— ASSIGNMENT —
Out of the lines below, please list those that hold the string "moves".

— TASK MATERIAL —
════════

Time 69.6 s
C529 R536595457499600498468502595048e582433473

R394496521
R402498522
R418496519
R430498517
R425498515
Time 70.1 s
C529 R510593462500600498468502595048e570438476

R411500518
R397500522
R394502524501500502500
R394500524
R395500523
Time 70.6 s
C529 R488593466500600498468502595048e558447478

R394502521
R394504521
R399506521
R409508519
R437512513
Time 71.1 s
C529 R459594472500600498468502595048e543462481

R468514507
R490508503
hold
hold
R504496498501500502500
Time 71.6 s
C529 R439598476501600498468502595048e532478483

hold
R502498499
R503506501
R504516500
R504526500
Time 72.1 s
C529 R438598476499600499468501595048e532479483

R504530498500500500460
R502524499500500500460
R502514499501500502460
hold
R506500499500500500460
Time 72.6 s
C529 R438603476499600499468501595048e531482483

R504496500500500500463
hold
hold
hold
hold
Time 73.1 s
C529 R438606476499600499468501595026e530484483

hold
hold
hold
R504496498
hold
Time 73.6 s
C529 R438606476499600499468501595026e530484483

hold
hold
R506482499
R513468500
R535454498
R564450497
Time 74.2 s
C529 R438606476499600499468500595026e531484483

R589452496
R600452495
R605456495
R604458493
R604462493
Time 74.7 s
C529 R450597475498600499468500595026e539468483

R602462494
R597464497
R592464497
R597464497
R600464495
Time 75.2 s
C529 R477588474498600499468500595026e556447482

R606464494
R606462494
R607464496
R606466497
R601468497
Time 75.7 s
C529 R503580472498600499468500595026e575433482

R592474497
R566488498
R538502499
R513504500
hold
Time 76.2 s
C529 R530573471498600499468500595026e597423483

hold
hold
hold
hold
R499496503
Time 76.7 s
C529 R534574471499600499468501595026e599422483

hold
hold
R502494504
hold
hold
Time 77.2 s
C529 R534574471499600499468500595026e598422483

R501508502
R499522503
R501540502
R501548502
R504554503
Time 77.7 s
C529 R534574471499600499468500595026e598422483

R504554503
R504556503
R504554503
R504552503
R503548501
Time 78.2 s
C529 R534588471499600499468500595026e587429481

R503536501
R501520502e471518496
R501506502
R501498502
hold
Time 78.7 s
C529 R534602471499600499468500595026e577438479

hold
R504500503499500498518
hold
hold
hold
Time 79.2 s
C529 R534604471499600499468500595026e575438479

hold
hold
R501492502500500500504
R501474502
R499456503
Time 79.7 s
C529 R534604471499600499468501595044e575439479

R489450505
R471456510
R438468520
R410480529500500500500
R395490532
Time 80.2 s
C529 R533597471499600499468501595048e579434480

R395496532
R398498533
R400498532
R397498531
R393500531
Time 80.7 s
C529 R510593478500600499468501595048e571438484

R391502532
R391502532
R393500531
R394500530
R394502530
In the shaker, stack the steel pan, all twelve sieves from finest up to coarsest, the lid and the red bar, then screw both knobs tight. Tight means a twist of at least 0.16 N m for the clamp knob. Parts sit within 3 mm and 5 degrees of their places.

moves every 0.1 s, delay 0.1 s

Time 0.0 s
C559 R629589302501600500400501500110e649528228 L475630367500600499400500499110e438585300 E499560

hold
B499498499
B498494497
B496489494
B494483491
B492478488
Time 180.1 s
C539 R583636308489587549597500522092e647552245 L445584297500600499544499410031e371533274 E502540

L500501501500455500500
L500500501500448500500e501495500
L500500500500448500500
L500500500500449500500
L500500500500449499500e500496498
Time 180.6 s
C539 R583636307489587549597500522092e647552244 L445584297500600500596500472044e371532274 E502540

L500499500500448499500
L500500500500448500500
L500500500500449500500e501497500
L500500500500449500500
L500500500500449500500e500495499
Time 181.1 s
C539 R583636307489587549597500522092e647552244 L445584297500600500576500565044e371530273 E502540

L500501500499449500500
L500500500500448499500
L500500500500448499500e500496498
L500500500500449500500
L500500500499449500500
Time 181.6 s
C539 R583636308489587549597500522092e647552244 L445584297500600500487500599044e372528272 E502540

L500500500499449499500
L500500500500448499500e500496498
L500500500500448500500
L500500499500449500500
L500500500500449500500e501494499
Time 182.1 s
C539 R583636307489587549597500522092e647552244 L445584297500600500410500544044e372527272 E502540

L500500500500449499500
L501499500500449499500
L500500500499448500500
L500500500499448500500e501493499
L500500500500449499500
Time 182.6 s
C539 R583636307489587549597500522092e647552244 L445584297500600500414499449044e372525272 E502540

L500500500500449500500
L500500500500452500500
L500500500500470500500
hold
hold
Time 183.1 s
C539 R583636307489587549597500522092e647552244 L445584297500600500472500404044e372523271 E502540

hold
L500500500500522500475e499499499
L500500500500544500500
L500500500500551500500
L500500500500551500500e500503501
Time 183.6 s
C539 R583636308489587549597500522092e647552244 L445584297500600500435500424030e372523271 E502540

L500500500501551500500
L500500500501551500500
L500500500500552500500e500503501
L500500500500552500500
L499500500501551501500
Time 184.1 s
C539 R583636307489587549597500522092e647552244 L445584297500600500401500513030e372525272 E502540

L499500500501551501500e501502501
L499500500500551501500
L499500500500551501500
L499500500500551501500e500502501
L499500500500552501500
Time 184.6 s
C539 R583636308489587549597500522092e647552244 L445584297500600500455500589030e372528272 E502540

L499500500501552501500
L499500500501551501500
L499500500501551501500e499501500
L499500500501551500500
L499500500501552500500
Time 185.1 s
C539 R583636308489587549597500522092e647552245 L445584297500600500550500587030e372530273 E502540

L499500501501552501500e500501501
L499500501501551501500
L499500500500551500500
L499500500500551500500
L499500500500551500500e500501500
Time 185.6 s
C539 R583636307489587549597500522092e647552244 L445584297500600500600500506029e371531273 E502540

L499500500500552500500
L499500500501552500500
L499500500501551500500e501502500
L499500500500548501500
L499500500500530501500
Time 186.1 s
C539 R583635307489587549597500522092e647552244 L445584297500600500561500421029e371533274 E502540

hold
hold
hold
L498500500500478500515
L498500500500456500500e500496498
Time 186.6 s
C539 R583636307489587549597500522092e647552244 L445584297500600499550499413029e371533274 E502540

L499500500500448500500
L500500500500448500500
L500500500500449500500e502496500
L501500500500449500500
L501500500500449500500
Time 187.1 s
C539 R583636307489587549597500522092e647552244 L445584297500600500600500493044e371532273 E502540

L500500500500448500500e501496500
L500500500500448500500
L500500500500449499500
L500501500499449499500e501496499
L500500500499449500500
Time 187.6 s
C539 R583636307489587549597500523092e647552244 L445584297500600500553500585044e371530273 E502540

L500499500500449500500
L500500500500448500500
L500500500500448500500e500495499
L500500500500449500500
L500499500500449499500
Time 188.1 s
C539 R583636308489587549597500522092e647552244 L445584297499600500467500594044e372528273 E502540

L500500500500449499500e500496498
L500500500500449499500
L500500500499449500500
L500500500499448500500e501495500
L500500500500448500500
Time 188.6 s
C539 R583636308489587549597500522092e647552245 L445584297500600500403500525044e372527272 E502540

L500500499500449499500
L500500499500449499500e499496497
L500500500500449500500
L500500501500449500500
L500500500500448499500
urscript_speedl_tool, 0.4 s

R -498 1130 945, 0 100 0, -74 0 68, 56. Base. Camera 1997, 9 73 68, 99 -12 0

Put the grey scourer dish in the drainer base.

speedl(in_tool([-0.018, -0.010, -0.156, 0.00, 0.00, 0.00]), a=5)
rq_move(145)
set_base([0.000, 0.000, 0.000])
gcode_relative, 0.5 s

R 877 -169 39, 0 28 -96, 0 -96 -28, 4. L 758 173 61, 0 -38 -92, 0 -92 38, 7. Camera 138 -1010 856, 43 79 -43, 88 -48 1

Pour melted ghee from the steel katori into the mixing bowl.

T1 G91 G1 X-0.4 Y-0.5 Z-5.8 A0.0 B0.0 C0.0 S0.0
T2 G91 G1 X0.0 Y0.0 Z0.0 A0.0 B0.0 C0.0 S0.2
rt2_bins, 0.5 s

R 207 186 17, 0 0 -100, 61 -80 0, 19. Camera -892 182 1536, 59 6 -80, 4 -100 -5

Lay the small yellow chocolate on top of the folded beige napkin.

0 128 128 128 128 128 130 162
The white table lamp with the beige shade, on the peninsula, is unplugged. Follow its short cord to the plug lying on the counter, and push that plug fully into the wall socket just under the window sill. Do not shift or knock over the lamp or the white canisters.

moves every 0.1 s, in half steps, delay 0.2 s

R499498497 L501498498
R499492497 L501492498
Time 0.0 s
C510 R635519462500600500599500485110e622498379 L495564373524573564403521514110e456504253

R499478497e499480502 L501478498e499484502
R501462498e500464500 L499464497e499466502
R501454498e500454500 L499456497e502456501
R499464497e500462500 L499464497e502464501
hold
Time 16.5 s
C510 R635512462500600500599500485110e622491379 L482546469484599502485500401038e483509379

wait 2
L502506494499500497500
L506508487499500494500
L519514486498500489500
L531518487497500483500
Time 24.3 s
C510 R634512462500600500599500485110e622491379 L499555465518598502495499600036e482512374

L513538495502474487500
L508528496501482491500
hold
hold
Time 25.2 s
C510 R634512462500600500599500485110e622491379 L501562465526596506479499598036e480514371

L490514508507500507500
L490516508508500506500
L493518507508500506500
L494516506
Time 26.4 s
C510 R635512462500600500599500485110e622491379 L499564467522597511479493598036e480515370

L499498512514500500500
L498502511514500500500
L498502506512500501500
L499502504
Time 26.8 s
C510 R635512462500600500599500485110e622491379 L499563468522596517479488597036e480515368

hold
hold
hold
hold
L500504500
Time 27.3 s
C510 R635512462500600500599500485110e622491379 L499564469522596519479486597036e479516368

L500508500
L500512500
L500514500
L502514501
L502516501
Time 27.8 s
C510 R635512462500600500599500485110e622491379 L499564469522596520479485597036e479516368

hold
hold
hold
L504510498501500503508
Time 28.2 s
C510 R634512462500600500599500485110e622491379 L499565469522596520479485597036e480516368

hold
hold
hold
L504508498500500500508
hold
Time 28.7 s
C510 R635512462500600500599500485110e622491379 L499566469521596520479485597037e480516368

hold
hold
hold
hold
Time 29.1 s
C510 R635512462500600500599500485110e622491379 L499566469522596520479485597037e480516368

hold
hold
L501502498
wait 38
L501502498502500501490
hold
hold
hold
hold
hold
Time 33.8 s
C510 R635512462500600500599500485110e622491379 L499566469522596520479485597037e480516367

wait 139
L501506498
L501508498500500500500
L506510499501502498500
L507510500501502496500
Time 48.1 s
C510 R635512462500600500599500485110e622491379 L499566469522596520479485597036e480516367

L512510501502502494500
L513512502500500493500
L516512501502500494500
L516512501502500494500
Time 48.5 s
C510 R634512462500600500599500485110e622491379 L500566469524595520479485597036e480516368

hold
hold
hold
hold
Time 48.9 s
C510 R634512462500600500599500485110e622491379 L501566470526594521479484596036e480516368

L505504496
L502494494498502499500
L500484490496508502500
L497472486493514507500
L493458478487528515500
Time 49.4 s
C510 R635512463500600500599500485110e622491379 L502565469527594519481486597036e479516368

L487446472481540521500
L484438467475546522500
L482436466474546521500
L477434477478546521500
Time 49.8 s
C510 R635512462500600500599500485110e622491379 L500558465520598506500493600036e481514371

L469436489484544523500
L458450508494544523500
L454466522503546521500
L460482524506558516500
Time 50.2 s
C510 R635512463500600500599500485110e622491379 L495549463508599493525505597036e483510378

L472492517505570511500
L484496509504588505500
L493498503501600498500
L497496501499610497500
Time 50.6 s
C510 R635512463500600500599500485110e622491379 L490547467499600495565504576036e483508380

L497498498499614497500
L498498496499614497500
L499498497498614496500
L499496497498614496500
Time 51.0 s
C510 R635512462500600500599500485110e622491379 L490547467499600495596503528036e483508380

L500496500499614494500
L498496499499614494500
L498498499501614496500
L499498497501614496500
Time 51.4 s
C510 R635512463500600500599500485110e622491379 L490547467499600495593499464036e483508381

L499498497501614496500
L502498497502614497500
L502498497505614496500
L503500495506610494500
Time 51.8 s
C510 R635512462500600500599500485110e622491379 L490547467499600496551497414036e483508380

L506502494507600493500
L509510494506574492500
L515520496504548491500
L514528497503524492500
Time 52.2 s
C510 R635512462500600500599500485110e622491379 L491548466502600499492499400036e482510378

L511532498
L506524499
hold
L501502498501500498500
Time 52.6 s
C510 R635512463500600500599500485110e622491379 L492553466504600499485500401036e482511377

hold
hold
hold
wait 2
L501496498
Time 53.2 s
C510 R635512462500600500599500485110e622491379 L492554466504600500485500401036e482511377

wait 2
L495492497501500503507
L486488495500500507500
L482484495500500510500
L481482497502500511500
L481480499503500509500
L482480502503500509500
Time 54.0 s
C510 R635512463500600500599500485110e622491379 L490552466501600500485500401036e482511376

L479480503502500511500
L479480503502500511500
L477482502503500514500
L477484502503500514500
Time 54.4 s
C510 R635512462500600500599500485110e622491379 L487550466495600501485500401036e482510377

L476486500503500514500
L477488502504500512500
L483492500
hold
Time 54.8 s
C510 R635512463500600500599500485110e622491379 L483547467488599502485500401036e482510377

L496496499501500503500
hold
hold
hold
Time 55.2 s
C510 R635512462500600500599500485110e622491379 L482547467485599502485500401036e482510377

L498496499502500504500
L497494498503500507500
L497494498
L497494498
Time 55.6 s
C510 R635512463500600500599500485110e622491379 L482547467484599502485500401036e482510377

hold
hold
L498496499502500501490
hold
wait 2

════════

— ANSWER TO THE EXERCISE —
moves every 0.1 s, delay 0.1 s
moves every 0.1 s, in half steps, delay 0.2 s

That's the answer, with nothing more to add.